Predicting the Future
Kelly and his colleagues say that the fact that their new calculation is relatively close to others, obtained with other types of measurement, suggests that the supernova method is a useful new tool for astronomers. That’s pretty impressive for a method that was first suggested 60 years ago.
Back in 1964, Norwegian astronomer Sjur Refsdal proposed the idea that watching for a delay between different gravitationally-lensed images of the same supernova could give astronomers a way to calculate how fast the universe is expanding. But the method requires a supernova to happen on the far side of a galaxy cluster massive enough to create a gravitational lens — and that’s not exactly something you can just order from a lab equipment catalog.
“No one was able to find one for the next fifty years, and so this is the first example,” says Kelly. “But we named [the supernova] after him with the idea in mind that we could we could carry out this experiment.”
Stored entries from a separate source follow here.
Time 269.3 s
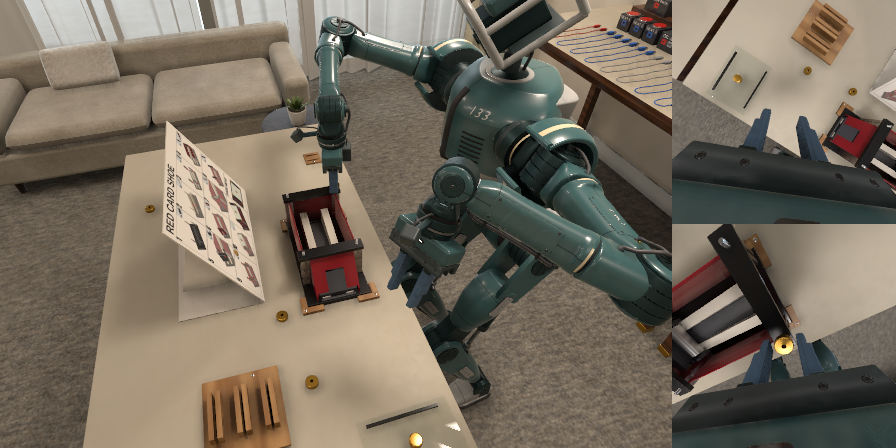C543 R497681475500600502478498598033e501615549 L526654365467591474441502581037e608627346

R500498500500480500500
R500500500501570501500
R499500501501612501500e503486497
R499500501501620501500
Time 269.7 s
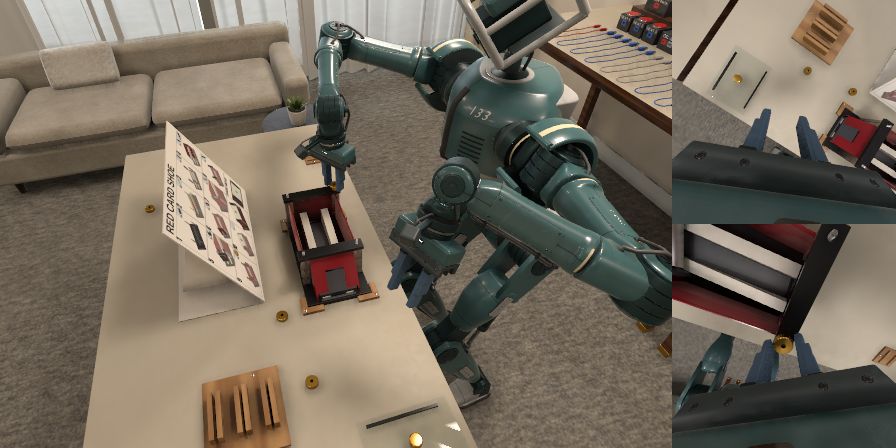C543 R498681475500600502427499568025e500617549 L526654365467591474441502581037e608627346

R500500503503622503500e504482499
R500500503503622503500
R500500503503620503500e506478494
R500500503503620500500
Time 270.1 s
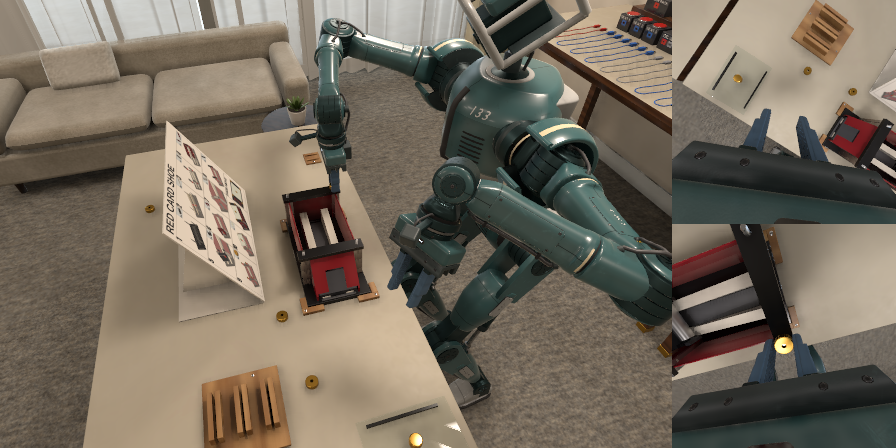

Kelly and his colleagues have recently found another supernova, magnified and duplicated by the gravitational lens of another galaxy cluster, that could also yield a measurement of the Hubble Constant. And new telescopes like the upcoming Vera Rubin Observatory could help them find more.
“I'm hoping that there will be quite a number of these. We should be able to find more of these events with the Rubin telescope, which is starting up in Chile,” says Kelly. “It'd be great to have a whole bunch of independent measurements and see if they agree or not.”